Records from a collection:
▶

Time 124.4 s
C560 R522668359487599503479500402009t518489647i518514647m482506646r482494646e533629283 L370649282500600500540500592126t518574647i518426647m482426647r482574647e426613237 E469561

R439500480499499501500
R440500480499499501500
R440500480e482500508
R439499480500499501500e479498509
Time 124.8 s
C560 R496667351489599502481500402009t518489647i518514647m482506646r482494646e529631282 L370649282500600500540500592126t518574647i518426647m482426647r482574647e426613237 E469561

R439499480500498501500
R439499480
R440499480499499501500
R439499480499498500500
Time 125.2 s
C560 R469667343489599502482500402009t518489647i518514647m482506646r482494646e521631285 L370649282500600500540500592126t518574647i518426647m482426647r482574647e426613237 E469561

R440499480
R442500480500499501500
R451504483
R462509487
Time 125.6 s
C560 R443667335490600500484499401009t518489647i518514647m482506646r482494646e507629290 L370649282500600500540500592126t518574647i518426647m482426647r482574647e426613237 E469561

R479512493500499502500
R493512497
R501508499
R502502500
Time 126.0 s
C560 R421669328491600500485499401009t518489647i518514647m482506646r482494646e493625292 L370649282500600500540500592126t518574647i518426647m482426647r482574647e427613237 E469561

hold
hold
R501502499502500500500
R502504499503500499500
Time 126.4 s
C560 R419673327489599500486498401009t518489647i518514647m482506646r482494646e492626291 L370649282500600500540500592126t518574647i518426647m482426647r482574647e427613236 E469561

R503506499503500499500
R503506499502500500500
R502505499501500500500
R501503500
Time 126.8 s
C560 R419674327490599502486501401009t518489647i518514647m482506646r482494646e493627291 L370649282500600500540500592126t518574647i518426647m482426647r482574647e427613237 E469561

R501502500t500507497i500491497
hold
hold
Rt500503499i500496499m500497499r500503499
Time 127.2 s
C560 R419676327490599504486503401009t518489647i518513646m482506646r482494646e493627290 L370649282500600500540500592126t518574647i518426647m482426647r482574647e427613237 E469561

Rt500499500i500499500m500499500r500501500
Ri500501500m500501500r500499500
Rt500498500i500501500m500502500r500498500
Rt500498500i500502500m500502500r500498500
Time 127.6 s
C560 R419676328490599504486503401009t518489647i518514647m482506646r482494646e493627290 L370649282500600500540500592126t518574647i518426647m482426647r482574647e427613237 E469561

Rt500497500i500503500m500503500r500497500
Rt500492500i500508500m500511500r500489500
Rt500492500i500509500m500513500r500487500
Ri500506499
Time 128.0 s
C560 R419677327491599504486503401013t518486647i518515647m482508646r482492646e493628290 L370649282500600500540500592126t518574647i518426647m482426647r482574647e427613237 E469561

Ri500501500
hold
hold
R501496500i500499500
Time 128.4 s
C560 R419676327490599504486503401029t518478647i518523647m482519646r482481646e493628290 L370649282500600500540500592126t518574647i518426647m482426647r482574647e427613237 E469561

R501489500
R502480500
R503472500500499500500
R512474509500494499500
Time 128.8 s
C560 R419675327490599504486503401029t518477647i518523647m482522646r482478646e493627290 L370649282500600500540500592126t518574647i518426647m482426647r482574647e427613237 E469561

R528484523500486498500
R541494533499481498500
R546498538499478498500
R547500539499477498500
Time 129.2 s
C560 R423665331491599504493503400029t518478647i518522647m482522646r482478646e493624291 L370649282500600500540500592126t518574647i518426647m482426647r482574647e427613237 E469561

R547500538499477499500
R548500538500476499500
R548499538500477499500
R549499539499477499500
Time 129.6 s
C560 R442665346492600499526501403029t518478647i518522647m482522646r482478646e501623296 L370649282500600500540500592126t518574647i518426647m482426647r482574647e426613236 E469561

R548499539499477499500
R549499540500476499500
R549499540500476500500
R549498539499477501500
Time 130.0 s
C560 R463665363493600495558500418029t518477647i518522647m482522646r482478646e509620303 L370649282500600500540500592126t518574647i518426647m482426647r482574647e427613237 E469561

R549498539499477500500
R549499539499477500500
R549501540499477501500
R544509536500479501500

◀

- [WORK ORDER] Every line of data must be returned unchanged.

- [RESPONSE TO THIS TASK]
Time 124.4 s
C560 R522668359487599503479500402009t518489647i518514647m482506646r482494646e533629283 L370649282500600500540500592126t518574647i518426647m482426647r482574647e426613237 E469561

R439500480499499501500
R440500480499499501500
R440500480e482500508
R439499480500499501500e479498509
Time 124.8 s
C560 R496667351489599502481500402009t518489647i518514647m482506646r482494646e529631282 L370649282500600500540500592126t518574647i518426647m482426647r482574647e426613237 E469561

R439499480500498501500
R439499480
R440499480499499501500
R439499480499498500500
Time 125.2 s
C560 R469667343489599502482500402009t518489647i518514647m482506646r482494646e521631285 L370649282500600500540500592126t518574647i518426647m482426647r482574647e426613237 E469561

R440499480
R442500480500499501500
R451504483
R462509487
Time 125.6 s
C560 R443667335490600500484499401009t518489647i518514647m482506646r482494646e507629290 L370649282500600500540500592126t518574647i518426647m482426647r482574647e426613237 E469561

R479512493500499502500
R493512497
R501508499
R502502500
Time 126.0 s
C560 R421669328491600500485499401009t518489647i518514647m482506646r482494646e493625292 L370649282500600500540500592126t518574647i518426647m482426647r482574647e427613237 E469561

hold
hold
R501502499502500500500
R502504499503500499500
Time 126.4 s
C560 R419673327489599500486498401009t518489647i518514647m482506646r482494646e492626291 L370649282500600500540500592126t518574647i518426647m482426647r482574647e427613236 E469561

R503506499503500499500
R503506499502500500500
R502505499501500500500
R501503500
Time 126.8 s
C560 R419674327490599502486501401009t518489647i518514647m482506646r482494646e493627291 L370649282500600500540500592126t518574647i518426647m482426647r482574647e427613237 E469561

R501502500t500507497i500491497
hold
hold
Rt500503499i500496499m500497499r500503499
Time 127.2 s
C560 R419676327490599504486503401009t518489647i518513646m482506646r482494646e493627290 L370649282500600500540500592126t518574647i518426647m482426647r482574647e427613237 E469561

Rt500499500i500499500m500499500r500501500
Ri500501500m500501500r500499500
Rt500498500i500501500m500502500r500498500
Rt500498500i500502500m500502500r500498500
Time 127.6 s
C560 R419676328490599504486503401009t518489647i518514647m482506646r482494646e493627290 L370649282500600500540500592126t518574647i518426647m482426647r482574647e427613237 E469561

Rt500497500i500503500m500503500r500497500
Rt500492500i500508500m500511500r500489500
Rt500492500i500509500m500513500r500487500
Ri500506499
Time 128.0 s
C560 R419677327491599504486503401013t518486647i518515647m482508646r482492646e493628290 L370649282500600500540500592126t518574647i518426647m482426647r482574647e427613237 E469561

Ri500501500
hold
hold
R501496500i500499500
Time 128.4 s
C560 R419676327490599504486503401029t518478647i518523647m482519646r482481646e493628290 L370649282500600500540500592126t518574647i518426647m482426647r482574647e427613237 E469561

R501489500
R502480500
R503472500500499500500
R512474509500494499500
Time 128.8 s
C560 R419675327490599504486503401029t518477647i518523647m482522646r482478646e493627290 L370649282500600500540500592126t518574647i518426647m482426647r482574647e427613237 E469561

R528484523500486498500
R541494533499481498500
R546498538499478498500
R547500539499477498500
Time 129.2 s
C560 R423665331491599504493503400029t518478647i518522647m482522646r482478646e493624291 L370649282500600500540500592126t518574647i518426647m482426647r482574647e427613237 E469561

R547500538499477499500
R548500538500476499500
R548499538500477499500
R549499539499477499500
Time 129.6 s
C560 R442665346492600499526501403029t518478647i518522647m482522646r482478646e501623296 L370649282500600500540500592126t518574647i518426647m482426647r482574647e426613236 E469561

R548499539499477499500
R549499540500476499500
R549499540500476500500
R549498539499477501500
Time 130.0 s
C560 R463665363493600495558500418029t518477647i518522647m482522646r482478646e509620303 L370649282500600500540500592126t518574647i518426647m482426647r482574647e427613237 E469561

R549498539499477500500
R549499539499477500500
R549501540499477501500
R544509536500479501500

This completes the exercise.